Human natural killer cells limit replication of herpes simplex virus type 1 in vitro.

Studies were undertaken to determine whether natural killer (NK) cells could inhibit the replication of herpes simplex virus type 1 (HSV-1) in culture. In the absence of effector cells, HSV-1 was found to replicate in fibroblasts with up to a 100-fold increase in virus titer from 4 to 16 hr after incubation at 37 degrees C. Human peripheral blood mononuclear cells were found to limit virus replication in a dose-dependent manner, with the greatest inhibition being observed at the highest concentration evaluated: i.e., an effector:target ratio of 800:1. The antiviral effect was not observed when nonactivated or virus-activated mononuclear cells were added to the virus preparations at the end (instead of the beginning) of the assay period, indicating that the observed effect was not due to a nonspecific toxicity of soluble factors released from freeze-thawed effectors. Neither was inhibition of HSV-1 replication due to the generation of interferon (IFN) during the NK assay, because the addition of anti-IFN did not abrogate the antiviral effect. Thus, the inhibition of viral replication was most likely due to a cytotoxic effector rather than to release of soluble factors. The effector cells responsible for limiting HSV-1 replication were shown to be NK cells by a number of criteria.
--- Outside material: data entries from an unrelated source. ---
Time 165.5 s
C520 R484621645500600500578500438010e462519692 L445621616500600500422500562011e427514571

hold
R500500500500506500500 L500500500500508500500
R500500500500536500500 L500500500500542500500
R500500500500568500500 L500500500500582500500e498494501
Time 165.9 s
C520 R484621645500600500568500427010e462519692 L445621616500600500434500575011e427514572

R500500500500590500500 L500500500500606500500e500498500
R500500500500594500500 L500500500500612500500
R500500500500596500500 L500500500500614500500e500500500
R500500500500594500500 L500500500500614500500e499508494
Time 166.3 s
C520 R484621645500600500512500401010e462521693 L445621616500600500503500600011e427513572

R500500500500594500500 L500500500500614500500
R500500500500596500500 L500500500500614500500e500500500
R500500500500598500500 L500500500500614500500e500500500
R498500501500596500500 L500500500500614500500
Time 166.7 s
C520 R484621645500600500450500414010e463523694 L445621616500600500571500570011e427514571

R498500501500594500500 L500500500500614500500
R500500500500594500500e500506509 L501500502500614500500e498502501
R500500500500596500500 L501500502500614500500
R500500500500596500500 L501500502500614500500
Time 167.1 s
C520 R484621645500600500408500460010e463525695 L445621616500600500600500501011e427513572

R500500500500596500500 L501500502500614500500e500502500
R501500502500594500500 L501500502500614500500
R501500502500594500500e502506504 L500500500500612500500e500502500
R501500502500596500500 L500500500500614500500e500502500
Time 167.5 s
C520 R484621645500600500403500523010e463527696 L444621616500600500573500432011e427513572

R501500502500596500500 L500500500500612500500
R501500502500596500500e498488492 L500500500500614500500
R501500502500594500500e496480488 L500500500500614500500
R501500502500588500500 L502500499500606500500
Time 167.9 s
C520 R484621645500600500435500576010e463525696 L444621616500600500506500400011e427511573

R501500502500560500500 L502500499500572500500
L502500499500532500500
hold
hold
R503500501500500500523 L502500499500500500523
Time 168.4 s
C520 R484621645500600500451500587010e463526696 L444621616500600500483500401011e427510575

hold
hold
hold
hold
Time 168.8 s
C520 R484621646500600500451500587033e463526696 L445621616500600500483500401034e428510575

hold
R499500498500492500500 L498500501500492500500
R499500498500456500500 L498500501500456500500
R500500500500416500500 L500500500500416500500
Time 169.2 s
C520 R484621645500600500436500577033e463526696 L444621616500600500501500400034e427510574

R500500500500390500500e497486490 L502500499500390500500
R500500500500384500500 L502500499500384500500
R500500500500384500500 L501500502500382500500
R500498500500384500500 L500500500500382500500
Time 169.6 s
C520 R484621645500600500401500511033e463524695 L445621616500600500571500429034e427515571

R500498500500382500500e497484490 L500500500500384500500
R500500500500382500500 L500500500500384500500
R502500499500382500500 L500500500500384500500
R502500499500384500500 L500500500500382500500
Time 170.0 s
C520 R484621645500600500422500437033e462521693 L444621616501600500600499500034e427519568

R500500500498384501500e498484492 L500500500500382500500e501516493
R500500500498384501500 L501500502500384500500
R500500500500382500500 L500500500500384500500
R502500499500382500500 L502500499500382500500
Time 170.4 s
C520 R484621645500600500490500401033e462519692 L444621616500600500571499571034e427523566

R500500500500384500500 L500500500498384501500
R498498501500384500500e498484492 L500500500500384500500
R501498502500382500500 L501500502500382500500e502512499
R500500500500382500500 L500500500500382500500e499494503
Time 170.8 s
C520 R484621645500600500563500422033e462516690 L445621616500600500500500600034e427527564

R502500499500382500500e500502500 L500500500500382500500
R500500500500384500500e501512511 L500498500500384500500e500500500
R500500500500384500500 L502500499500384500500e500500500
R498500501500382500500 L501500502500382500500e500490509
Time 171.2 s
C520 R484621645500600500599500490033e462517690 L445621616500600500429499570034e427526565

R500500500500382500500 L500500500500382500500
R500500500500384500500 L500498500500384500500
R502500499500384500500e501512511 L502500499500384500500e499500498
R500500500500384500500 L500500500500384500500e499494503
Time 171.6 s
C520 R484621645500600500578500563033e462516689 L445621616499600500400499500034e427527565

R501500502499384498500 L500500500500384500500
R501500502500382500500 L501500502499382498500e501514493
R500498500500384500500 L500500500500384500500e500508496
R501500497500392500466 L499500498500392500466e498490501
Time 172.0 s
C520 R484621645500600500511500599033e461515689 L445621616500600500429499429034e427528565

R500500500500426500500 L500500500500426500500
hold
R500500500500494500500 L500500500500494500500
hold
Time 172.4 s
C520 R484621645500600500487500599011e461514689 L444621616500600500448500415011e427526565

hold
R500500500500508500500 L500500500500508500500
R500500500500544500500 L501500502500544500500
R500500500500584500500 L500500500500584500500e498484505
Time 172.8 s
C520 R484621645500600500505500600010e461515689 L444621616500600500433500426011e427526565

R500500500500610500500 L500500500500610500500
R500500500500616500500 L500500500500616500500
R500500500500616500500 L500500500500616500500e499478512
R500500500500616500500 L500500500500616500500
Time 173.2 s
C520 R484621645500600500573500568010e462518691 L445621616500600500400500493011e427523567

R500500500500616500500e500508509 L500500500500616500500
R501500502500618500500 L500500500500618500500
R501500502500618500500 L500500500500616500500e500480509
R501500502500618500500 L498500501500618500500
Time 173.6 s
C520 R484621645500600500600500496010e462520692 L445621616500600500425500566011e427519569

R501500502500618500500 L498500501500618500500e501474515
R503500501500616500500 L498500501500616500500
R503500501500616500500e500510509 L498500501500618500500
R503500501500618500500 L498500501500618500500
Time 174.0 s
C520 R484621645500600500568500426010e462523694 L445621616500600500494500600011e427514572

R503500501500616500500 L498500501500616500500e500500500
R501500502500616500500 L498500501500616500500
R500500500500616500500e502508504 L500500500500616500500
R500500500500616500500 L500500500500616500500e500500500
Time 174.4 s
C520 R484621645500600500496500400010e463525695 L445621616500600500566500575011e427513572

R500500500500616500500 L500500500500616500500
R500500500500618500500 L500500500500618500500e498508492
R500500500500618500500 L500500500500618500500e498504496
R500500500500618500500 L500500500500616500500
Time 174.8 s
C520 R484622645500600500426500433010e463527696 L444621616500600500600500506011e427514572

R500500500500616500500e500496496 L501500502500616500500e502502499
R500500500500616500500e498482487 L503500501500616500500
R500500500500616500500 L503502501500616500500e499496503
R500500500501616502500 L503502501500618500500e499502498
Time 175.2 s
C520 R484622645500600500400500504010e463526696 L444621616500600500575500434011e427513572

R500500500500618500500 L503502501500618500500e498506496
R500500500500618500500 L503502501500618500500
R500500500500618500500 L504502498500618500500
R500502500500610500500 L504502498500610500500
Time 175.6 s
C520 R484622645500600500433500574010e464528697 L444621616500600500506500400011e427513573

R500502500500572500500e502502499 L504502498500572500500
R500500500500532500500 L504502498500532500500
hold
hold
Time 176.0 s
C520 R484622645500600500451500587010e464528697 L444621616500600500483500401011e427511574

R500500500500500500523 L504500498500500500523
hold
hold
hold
Mononuclear cells from both HSV-1 seropositive and seronegative donors limited virus replication; their activity could be boosted by pretreatment of effector cells with IFN; the effector cells which limited virus replication were found in Percoll gradient fractions enriched for large granular lymphocytes; and the effector cells shared the cell surface phenotype of NK cells--they were enriched in populations depleted of T cells by panning with Leu-4 and were depleted of activity by treatment with the anti-NK antibody Leu-11b plus complement. We conclude that human NK cells are capable of recognizing and lysing HSV-1-infected target cells before infectious virus progeny are generated. These results suggest that NK cells, acting early in the course of an infection, might serve to limit HSV-1 replication and therefore reduce the virus load in the host before the development of the adaptive immune response and clearance of the infection.